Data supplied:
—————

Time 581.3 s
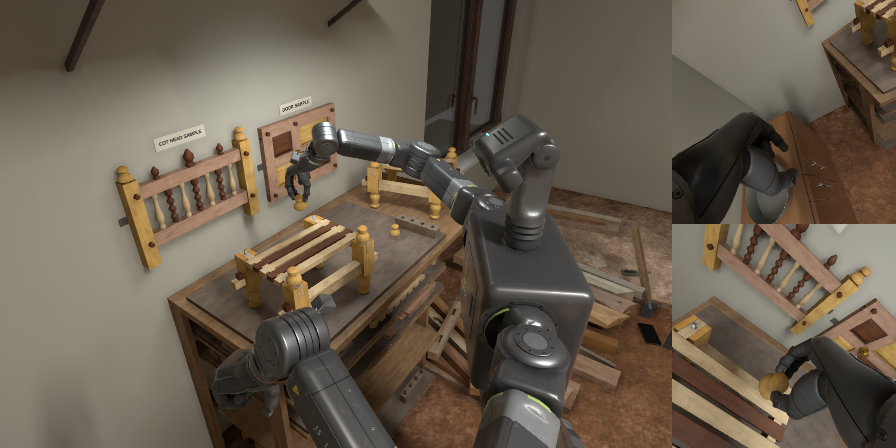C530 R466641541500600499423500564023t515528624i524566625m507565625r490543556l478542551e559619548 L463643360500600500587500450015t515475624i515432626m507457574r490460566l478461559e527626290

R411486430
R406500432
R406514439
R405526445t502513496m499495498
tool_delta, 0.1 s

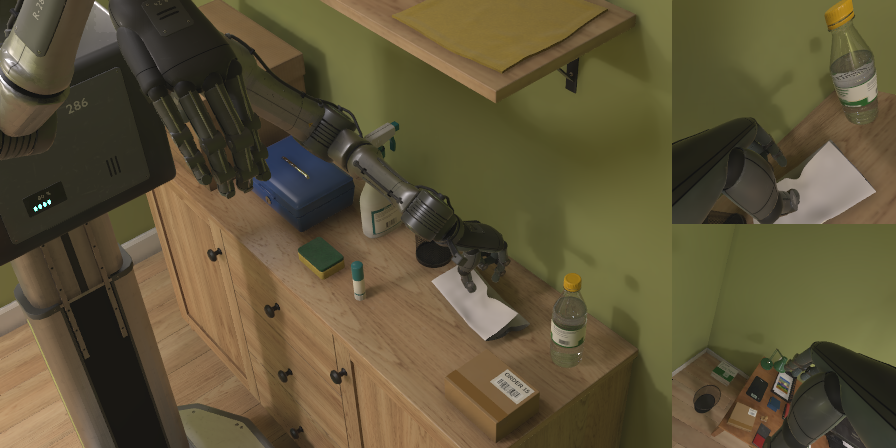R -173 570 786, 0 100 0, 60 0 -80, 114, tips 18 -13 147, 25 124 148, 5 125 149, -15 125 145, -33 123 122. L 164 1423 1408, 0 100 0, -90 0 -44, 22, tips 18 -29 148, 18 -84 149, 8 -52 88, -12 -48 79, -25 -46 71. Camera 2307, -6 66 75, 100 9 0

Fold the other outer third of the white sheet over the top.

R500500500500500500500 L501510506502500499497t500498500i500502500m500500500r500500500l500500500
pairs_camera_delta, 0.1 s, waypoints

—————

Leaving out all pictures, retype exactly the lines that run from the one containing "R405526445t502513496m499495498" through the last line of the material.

R405526445t502513496m499495498
tool_delta, 0.1 s

R -173 570 786, 0 100 0, 60 0 -80, 114, tips 18 -13 147, 25 124 148, 5 125 149, -15 125 145, -33 123 122. L 164 1423 1408, 0 100 0, -90 0 -44, 22, tips 18 -29 148, 18 -84 149, 8 -52 88, -12 -48 79, -25 -46 71. Camera 2307, -6 66 75, 100 9 0

Fold the other outer third of the white sheet over the top.

R500500500500500500500 L501510506502500499497t500498500i500502500m500500500r500500500l500500500
pairs_camera_delta, 0.1 s, waypoints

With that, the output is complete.